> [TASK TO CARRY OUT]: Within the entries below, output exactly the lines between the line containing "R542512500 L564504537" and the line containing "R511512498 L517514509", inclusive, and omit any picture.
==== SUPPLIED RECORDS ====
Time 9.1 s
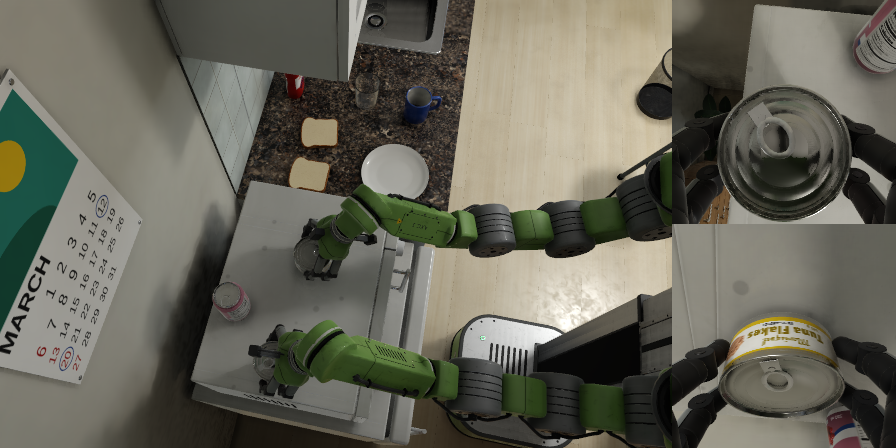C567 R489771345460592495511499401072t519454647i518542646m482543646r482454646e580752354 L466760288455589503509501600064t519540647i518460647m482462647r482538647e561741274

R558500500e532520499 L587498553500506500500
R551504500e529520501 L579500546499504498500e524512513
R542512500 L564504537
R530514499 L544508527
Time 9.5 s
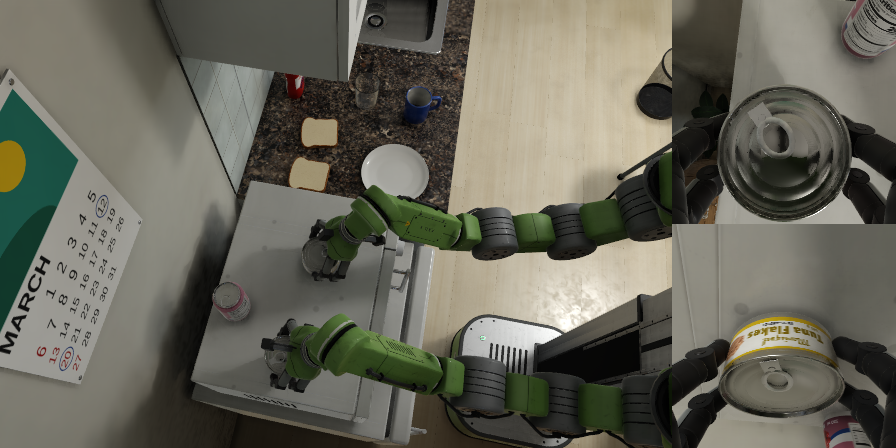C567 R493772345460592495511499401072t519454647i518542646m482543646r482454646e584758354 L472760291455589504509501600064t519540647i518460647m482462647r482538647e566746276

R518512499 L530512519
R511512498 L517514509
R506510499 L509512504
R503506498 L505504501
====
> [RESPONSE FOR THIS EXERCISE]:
R542512500 L564504537
R530514499 L544508527
Time 9.5 s
C567 R493772345460592495511499401072t519454647i518542646m482543646r482454646e584758354 L472760291455589504509501600064t519540647i518460647m482462647r482538647e566746276

R518512499 L530512519
R511512498 L517514509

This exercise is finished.